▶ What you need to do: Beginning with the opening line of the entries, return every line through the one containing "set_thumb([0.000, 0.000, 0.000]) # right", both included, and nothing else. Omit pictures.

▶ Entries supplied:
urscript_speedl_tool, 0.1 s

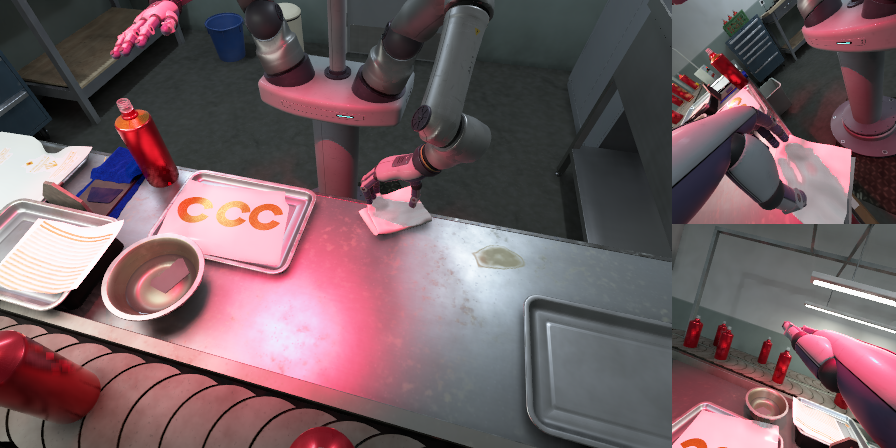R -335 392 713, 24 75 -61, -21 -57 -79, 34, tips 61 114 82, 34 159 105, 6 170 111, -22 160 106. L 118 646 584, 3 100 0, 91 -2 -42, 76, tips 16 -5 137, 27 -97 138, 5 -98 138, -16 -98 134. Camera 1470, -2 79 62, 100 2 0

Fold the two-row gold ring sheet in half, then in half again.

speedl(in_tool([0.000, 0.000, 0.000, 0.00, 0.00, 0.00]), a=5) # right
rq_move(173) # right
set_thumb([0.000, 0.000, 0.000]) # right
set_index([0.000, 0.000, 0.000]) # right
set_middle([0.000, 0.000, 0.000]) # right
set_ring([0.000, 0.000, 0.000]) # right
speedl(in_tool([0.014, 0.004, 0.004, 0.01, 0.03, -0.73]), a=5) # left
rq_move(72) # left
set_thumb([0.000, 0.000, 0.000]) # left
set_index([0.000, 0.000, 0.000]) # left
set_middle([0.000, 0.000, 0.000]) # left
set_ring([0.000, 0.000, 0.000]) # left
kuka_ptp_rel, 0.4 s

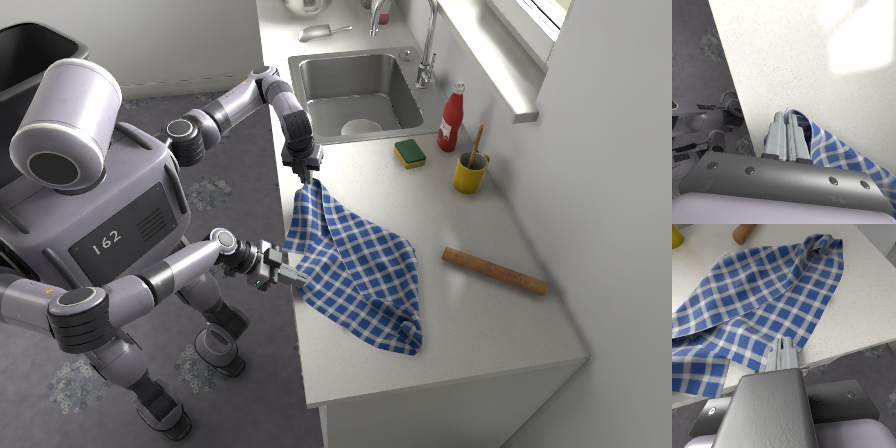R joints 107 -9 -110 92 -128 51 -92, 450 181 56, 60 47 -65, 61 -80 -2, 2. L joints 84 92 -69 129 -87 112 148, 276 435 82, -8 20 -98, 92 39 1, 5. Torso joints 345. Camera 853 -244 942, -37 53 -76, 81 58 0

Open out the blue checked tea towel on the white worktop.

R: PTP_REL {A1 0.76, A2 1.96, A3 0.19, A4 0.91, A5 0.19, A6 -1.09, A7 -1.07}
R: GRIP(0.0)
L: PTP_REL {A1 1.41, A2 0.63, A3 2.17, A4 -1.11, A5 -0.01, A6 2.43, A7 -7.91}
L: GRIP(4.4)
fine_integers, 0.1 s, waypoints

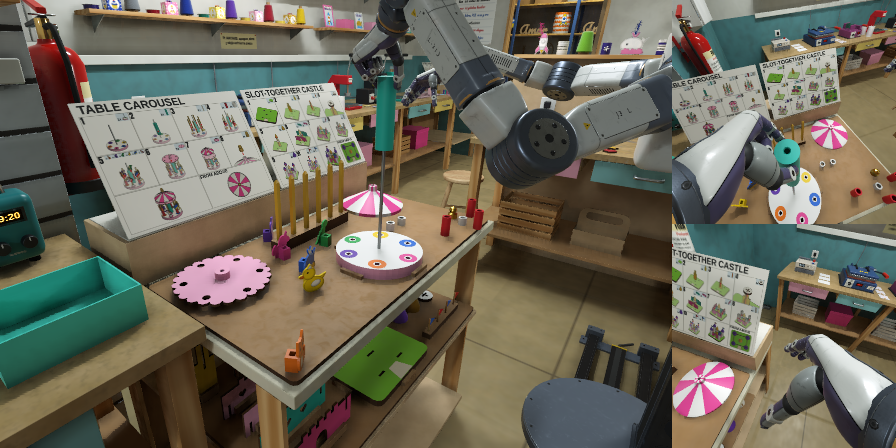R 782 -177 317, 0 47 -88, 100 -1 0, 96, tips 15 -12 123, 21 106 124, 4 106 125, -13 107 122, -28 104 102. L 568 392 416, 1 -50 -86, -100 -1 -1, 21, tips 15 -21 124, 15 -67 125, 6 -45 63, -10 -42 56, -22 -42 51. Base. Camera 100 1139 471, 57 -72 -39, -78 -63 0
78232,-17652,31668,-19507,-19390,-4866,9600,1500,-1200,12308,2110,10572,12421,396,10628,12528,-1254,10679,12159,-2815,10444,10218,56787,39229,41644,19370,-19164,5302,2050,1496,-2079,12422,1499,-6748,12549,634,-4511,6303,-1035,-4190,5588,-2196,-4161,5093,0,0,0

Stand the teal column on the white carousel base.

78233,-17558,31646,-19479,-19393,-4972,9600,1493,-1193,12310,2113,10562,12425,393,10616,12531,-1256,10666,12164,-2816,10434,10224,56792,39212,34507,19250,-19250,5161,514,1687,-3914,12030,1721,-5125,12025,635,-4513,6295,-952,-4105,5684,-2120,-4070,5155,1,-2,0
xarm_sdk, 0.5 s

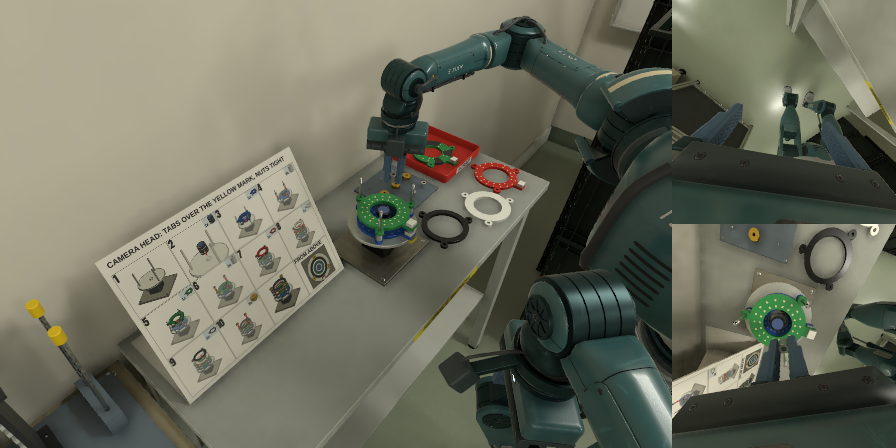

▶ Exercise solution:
urscript_speedl_tool, 0.1 s

R -335 392 713, 24 75 -61, -21 -57 -79, 34, tips 61 114 82, 34 159 105, 6 170 111, -22 160 106. L 118 646 584, 3 100 0, 91 -2 -42, 76, tips 16 -5 137, 27 -97 138, 5 -98 138, -16 -98 134. Camera 1470, -2 79 62, 100 2 0

Fold the two-row gold ring sheet in half, then in half again.

speedl(in_tool([0.000, 0.000, 0.000, 0.00, 0.00, 0.00]), a=5) # right
rq_move(173) # right
set_thumb([0.000, 0.000, 0.000]) # right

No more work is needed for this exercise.